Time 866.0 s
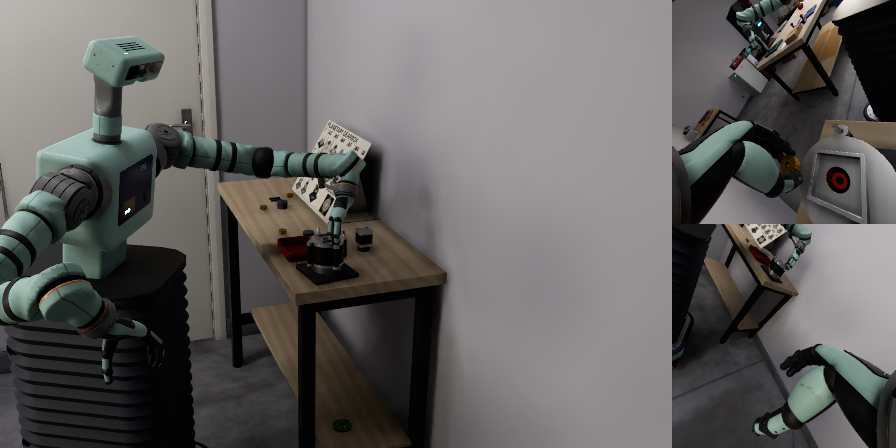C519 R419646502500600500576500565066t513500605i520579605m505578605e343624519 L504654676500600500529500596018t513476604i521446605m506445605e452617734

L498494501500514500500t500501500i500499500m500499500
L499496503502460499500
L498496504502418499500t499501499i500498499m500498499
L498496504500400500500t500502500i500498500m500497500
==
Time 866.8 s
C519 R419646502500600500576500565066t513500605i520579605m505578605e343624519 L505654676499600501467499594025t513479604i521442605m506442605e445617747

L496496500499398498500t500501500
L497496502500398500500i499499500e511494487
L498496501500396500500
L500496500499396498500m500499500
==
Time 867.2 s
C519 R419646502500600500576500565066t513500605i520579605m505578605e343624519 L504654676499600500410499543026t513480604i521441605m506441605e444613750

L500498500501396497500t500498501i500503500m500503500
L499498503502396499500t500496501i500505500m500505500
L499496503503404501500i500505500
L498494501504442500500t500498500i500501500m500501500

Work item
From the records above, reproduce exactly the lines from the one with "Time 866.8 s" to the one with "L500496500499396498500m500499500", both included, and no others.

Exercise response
Time 866.8 s
C519 R419646502500600500576500565066t513500605i520579605m505578605e343624519 L505654676499600501467499594025t513479604i521442605m506442605e445617747

L496496500499398498500t500501500
L497496502500398500500i499499500e511494487
L498496501500396500500
L500496500499396498500m500499500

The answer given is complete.